Irse a Tailandia o al pueblo no es tan distinto. Por surrealista que parezca, en ambos sitios hay controles de aduanas


Tailandia, Bali, Sri Lanka, Filipinas… El sudeste asiático está de moda y si no has ido o no  planeas ir este verano es que no estás en la onda. Las playas paradisiacas, las fiestas llenas de occidentales borrachos o las intrépidas rutas por carretera en motos destartaladas son parte del atractivo que ofrecen estos países asiáticos y que atraen a tantos jóvenes desde hace unos cuantos años. He de reconocer que o soy muy friki (que puede ser) o muy pobre, porque ni  he podido ir, ni podré ir en un periodo de tiempo razonable. Soy la resistencia, supongo, aunque tampoco tengo mucha más opción.
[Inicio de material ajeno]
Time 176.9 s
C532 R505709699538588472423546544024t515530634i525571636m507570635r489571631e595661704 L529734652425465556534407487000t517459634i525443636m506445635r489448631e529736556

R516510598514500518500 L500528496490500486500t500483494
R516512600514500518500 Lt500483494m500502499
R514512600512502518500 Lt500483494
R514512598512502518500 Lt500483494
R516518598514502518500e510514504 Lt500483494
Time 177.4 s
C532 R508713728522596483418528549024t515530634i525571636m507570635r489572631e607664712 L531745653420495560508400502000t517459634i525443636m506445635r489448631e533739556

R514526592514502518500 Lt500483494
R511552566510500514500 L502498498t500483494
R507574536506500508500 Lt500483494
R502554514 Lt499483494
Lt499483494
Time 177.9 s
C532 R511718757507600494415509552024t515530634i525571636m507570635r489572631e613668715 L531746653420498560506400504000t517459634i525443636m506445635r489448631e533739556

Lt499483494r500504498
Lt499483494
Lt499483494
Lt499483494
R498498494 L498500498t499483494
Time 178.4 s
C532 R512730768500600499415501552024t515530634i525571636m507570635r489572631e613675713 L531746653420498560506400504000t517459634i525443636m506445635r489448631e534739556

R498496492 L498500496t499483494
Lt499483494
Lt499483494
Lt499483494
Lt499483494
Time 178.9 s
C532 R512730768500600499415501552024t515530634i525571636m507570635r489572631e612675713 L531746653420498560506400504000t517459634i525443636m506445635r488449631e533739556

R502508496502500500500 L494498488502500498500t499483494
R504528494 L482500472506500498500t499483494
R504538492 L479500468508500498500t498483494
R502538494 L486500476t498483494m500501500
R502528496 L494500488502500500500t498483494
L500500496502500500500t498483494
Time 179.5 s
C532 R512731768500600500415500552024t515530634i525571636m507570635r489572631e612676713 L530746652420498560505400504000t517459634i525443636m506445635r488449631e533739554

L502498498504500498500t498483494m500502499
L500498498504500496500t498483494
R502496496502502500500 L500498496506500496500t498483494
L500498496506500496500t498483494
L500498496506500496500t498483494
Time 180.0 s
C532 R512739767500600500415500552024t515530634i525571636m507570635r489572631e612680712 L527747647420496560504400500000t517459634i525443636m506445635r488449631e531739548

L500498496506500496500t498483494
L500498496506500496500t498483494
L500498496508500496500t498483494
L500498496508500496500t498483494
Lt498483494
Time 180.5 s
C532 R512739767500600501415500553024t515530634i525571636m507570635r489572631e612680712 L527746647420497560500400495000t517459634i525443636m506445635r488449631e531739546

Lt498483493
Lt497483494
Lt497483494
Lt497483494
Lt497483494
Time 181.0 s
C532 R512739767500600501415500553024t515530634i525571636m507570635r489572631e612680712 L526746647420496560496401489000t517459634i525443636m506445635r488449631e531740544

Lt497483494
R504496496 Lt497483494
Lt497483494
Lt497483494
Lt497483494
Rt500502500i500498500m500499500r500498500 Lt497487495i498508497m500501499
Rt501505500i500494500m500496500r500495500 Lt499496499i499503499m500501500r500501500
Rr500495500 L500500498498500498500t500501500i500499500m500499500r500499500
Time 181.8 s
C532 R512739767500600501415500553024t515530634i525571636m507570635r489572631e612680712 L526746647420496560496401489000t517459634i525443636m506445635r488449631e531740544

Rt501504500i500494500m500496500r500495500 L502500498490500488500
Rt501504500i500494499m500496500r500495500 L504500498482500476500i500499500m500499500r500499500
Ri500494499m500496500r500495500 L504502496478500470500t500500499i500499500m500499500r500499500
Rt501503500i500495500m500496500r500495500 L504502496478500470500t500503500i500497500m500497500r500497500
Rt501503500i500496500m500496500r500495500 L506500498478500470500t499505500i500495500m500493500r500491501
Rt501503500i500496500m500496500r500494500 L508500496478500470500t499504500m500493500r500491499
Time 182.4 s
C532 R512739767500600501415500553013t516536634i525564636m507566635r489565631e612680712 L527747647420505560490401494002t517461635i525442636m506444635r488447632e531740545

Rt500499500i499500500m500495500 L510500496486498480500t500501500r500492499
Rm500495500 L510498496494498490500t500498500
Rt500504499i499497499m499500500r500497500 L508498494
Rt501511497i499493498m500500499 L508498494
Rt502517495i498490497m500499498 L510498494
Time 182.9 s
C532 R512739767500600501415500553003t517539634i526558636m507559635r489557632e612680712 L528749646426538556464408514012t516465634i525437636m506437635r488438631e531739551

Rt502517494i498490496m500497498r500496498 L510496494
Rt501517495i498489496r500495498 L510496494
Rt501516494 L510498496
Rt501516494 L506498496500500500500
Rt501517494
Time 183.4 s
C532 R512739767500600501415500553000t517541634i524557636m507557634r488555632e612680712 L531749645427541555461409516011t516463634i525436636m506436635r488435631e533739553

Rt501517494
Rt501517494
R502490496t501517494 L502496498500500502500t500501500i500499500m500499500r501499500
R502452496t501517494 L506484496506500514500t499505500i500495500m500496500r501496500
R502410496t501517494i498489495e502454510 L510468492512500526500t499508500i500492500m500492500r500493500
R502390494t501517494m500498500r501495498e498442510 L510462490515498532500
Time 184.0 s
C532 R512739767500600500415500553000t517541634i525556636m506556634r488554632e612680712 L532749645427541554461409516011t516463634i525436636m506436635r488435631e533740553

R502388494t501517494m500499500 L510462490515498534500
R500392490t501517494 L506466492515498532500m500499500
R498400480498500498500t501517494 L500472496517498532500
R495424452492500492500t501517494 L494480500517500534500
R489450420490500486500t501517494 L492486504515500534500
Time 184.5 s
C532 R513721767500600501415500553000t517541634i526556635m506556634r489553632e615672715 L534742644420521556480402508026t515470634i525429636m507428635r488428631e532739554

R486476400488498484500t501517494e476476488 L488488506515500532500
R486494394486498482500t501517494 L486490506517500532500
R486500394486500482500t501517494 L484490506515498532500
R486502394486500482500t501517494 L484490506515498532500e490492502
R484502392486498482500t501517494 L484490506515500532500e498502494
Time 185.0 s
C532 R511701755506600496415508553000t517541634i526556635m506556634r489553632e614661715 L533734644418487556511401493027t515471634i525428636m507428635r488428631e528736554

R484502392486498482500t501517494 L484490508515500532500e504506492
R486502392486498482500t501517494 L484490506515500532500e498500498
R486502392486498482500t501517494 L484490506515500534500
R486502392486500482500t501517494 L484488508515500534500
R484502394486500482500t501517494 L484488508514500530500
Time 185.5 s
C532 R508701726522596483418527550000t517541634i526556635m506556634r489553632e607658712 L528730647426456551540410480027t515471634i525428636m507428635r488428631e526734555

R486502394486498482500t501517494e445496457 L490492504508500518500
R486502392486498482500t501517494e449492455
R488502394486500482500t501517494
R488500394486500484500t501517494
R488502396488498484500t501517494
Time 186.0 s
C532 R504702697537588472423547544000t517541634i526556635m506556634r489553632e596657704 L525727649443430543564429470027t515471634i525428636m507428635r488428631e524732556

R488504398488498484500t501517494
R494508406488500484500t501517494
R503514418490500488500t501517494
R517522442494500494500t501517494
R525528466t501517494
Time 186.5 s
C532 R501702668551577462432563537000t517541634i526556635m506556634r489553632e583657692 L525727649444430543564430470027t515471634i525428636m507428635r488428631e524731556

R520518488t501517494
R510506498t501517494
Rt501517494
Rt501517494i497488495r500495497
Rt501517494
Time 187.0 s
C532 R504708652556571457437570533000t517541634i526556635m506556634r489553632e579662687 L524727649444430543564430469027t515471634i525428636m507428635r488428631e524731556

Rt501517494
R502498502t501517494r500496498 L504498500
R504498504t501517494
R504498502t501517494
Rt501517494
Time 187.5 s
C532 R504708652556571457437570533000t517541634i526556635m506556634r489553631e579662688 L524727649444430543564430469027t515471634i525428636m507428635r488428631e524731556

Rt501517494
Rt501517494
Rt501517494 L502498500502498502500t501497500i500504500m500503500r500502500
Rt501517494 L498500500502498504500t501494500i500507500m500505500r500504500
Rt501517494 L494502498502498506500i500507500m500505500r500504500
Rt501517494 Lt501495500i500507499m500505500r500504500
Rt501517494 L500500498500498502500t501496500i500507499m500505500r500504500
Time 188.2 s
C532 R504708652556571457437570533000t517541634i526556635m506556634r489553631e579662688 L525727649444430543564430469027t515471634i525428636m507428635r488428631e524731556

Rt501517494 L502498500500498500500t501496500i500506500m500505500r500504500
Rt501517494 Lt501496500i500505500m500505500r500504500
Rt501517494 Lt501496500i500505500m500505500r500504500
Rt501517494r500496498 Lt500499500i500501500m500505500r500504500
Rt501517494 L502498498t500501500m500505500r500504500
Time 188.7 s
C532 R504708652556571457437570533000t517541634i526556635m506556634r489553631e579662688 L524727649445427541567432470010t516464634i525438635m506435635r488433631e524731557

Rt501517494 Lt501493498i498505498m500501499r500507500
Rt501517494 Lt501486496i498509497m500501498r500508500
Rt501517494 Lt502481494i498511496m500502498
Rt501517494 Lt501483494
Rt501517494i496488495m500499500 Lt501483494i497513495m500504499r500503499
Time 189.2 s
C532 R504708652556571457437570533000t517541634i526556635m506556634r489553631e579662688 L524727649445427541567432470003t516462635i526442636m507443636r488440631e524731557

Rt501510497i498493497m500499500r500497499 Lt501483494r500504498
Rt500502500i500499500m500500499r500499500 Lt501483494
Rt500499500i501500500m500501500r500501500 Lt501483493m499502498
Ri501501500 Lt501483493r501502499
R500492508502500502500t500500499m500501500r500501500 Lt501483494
Cada vez que se acerca el verano, los muros de la red social que esté de moda en ese momento (antes era Facebook, ahora Instagram) se llenan de fanfarronas instantáneas en las que tu amigo, compañero de trabajo, o vecino del quinto presume de vacaciones. En ellas se refuerza esa ley no escrita de que si no pasas tus vacaciones en un destino exótico, no disfrutas, y ahí es donde quiero entrar a reivindicar.

Acostarse de día

Todos los modernos, que tomáis 'smoothies' en vez de batidos y coméis 'muffins' en vez de magdalenas, tenéis que saber que las fiestas de pueblo también molan aunque no tengan ningún nombre extravagante o en inglés. Y es que, seamos sinceros, no será lo más 'fashion' e igual no tiene ni geolocalización en Instagram, pero seguro que tiene una época de fiestas mayores en las que no hay excusa que valga para acostarse antes de las 6 de la mañana.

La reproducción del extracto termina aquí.